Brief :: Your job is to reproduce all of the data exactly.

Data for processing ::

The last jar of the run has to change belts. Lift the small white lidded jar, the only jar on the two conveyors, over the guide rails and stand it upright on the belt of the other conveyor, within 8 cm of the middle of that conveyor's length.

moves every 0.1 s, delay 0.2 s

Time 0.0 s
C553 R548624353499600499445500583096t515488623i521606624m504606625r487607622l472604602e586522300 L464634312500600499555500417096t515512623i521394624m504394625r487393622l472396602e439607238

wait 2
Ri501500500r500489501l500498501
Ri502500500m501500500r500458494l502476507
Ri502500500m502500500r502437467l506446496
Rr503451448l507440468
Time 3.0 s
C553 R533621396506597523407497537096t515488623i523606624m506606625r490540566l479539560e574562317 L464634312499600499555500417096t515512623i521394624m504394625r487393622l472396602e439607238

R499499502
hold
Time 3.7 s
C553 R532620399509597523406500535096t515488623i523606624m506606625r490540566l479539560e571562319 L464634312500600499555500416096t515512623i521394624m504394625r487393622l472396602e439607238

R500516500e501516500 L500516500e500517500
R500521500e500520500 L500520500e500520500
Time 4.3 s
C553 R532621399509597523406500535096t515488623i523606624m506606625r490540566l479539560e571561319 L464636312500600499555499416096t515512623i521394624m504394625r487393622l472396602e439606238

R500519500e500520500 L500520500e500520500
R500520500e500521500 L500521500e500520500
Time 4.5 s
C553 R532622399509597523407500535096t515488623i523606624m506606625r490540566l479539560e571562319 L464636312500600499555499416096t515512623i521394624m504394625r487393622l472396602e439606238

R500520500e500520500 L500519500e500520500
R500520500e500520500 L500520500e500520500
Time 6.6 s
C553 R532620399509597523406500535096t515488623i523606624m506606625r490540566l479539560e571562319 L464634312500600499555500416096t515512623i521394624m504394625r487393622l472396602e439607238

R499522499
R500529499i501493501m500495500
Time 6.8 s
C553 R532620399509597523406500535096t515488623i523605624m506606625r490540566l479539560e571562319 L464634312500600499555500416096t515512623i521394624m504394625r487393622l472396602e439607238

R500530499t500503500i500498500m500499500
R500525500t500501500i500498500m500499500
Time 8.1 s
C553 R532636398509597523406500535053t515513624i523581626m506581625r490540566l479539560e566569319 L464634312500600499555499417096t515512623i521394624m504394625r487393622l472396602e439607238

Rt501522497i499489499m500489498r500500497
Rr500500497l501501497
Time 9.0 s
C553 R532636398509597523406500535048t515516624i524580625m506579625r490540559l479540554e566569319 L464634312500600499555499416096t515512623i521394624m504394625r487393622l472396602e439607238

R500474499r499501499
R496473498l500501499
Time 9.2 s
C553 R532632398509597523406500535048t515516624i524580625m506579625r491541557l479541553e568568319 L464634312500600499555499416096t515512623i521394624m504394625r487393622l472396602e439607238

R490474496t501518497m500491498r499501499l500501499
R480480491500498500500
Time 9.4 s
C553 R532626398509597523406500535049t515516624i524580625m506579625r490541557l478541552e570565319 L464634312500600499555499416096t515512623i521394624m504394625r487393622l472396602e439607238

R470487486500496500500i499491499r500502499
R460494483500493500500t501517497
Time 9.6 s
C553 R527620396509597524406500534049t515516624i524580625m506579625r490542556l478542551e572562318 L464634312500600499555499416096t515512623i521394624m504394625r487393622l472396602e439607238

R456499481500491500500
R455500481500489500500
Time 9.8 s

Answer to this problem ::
The last jar of the run has to change belts. Lift the small white lidded jar, the only jar on the two conveyors, over the guide rails and stand it upright on the belt of the other conveyor, within 8 cm of the middle of that conveyor's length.

moves every 0.1 s, delay 0.2 s

Time 0.0 s
C553 R548624353499600499445500583096t515488623i521606624m504606625r487607622l472604602e586522300 L464634312500600499555500417096t515512623i521394624m504394625r487393622l472396602e439607238

wait 2
Ri501500500r500489501l500498501
Ri502500500m501500500r500458494l502476507
Ri502500500m502500500r502437467l506446496
Rr503451448l507440468
Time 3.0 s
C553 R533621396506597523407497537096t515488623i523606624m506606625r490540566l479539560e574562317 L464634312499600499555500417096t515512623i521394624m504394625r487393622l472396602e439607238

R499499502
hold
Time 3.7 s
C553 R532620399509597523406500535096t515488623i523606624m506606625r490540566l479539560e571562319 L464634312500600499555500416096t515512623i521394624m504394625r487393622l472396602e439607238

R500516500e501516500 L500516500e500517500
R500521500e500520500 L500520500e500520500
Time 4.3 s
C553 R532621399509597523406500535096t515488623i523606624m506606625r490540566l479539560e571561319 L464636312500600499555499416096t515512623i521394624m504394625r487393622l472396602e439606238

R500519500e500520500 L500520500e500520500
R500520500e500521500 L500521500e500520500
Time 4.5 s
C553 R532622399509597523407500535096t515488623i523606624m506606625r490540566l479539560e571562319 L464636312500600499555499416096t515512623i521394624m504394625r487393622l472396602e439606238

R500520500e500520500 L500519500e500520500
R500520500e500520500 L500520500e500520500
Time 6.6 s
C553 R532620399509597523406500535096t515488623i523606624m506606625r490540566l479539560e571562319 L464634312500600499555500416096t515512623i521394624m504394625r487393622l472396602e439607238

R499522499
R500529499i501493501m500495500
Time 6.8 s
C553 R532620399509597523406500535096t515488623i523605624m506606625r490540566l479539560e571562319 L464634312500600499555500416096t515512623i521394624m504394625r487393622l472396602e439607238

R500530499t500503500i500498500m500499500
R500525500t500501500i500498500m500499500
Time 8.1 s
C553 R532636398509597523406500535053t515513624i523581626m506581625r490540566l479539560e566569319 L464634312500600499555499417096t515512623i521394624m504394625r487393622l472396602e439607238

Rt501522497i499489499m500489498r500500497
Rr500500497l501501497
Time 9.0 s
C553 R532636398509597523406500535048t515516624i524580625m506579625r490540559l479540554e566569319 L464634312500600499555499416096t515512623i521394624m504394625r487393622l472396602e439607238

R500474499r499501499
R496473498l500501499
Time 9.2 s
C553 R532632398509597523406500535048t515516624i524580625m506579625r491541557l479541553e568568319 L464634312500600499555499416096t515512623i521394624m504394625r487393622l472396602e439607238

R490474496t501518497m500491498r499501499l500501499
R480480491500498500500
Time 9.4 s
C553 R532626398509597523406500535049t515516624i524580625m506579625r490541557l478541552e570565319 L464634312500600499555499416096t515512623i521394624m504394625r487393622l472396602e439607238

R470487486500496500500i499491499r500502499
R460494483500493500500t501517497
Time 9.6 s
C553 R527620396509597524406500534049t515516624i524580625m506579625r490542556l478542551e572562318 L464634312500600499555499416096t515512623i521394624m504394625r487393622l472396602e439607238

R456499481500491500500
R455500481500489500500
Time 9.8 s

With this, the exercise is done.